Streamside greenhood
- Conservation status: Vulnerable (EPBC Act)

Scientific classification
- Kingdom: Plantae
- Clade: Tracheophytes
- Clade: Angiosperms
- Clade: Monocots
- Order: Asparagales
- Family: Orchidaceae
- Subfamily: Orchidoideae
- Tribe: Cranichideae
- Genus: Pterostylis
- Species: P. riparia
- Binomial name: Pterostylis riparia D.L.Jones

= Pterostylis riparia =

- Genus: Pterostylis
- Species: riparia
- Authority: D.L.Jones
- Conservation status: VU

Species of orchid

Pterostylis riparia, commonly known as the streamside greenhood, is a plant in the orchid family Orchidaceae and is endemic to New South Wales. Both flowering and non-flowering plants have a rosette of dark green, fleshy leaves. Flowering plants have a single, relatively large green, white and reddish-brown flower with a deeply notched sinus between hairy lateral sepals.

==Description==
Pterostylis riparia, is a terrestrial, perennial, deciduous, herb with an underground tuber. Plants have a rosette of three or four dark green, fleshy leaves, each leaf 25-70 mm long and 10-25 mm wide. Flowering plants have a single green, white and reddish-brown flower 28-35 mm long and 12-15 mm wide on a stalk 50-200 mm high. The dorsal sepal and petals are joined to form a hood called the "galea" over the column with the dorsal sepal and petals a similar length and ending in a sharp point. There is a wide gap between the galea and the lateral sepals which are hairy and have erect, narrow tips 15-18 mm long. The sinus between the lateral sepals is flat and hairy with a deep notch in the centre. The labellum is 18-21 mm long, about 4 mm wide and dark brown, protruding slightly above the sinus. Flowering occurs in October and November.

==Taxonomy and naming==
Pterostylis riparia was first formally described in 2006 by David Jones from a specimen collected near Omadale Brook in the Barrington Tops National Park and the description was published in Australian Orchid Research. The specific epithet is derived from the Latin riparius meaning 'of stream banks'.

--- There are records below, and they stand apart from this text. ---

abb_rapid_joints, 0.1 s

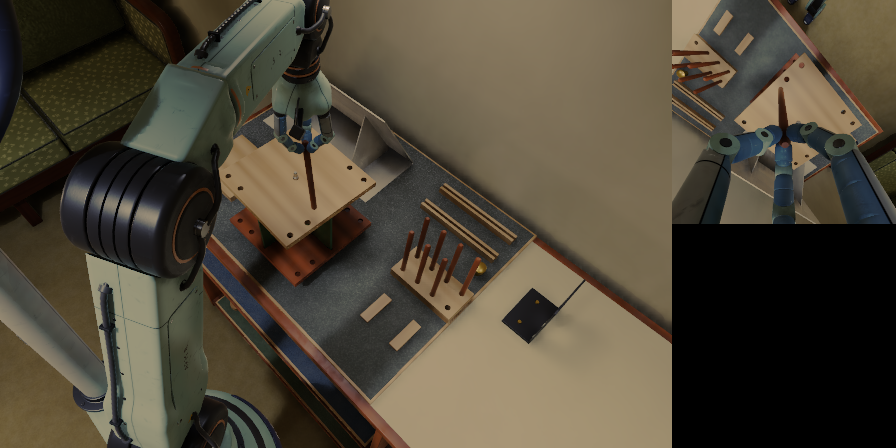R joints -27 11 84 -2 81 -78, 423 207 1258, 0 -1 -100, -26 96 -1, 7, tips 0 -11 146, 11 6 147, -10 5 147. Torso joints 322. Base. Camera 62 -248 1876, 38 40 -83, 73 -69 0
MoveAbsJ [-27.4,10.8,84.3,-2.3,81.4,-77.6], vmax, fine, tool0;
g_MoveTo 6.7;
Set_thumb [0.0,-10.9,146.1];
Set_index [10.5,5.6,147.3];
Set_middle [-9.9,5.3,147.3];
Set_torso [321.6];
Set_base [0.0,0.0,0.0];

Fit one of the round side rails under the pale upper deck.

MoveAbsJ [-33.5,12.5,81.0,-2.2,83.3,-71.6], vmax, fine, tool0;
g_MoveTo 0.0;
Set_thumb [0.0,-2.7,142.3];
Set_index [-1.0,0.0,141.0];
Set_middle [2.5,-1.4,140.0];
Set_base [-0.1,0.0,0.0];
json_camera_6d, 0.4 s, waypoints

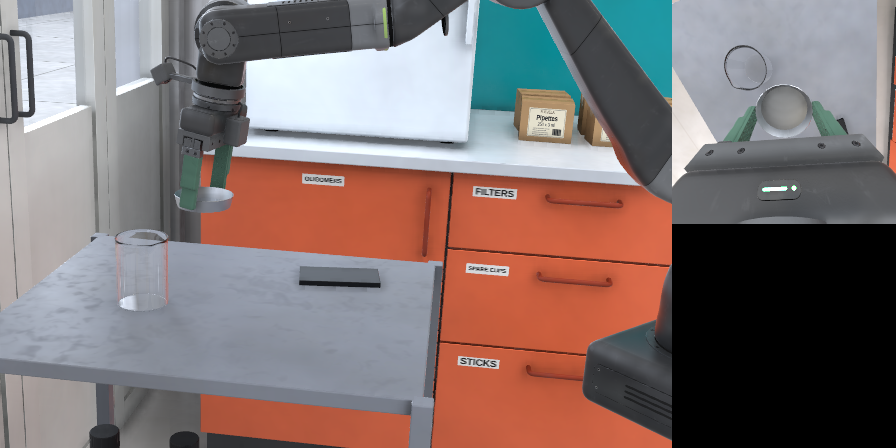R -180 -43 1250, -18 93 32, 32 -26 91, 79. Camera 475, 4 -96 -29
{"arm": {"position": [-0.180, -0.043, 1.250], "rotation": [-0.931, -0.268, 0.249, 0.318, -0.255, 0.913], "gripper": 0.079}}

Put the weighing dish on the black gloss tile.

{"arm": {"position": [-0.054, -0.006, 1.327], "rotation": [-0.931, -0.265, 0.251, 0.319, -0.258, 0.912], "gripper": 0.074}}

==Distribution and habitat==
The streamside greenhood grows on moist forest slopes and is restricted to the Barrington Tops National Park.

==Conservation status==
This greenhood is listed as "vulnerable" under the Australian Government Environment Protection and Biodiversity Conservation Act 1999 and the New South Wales Government Biodiversity Conservation Act 2016.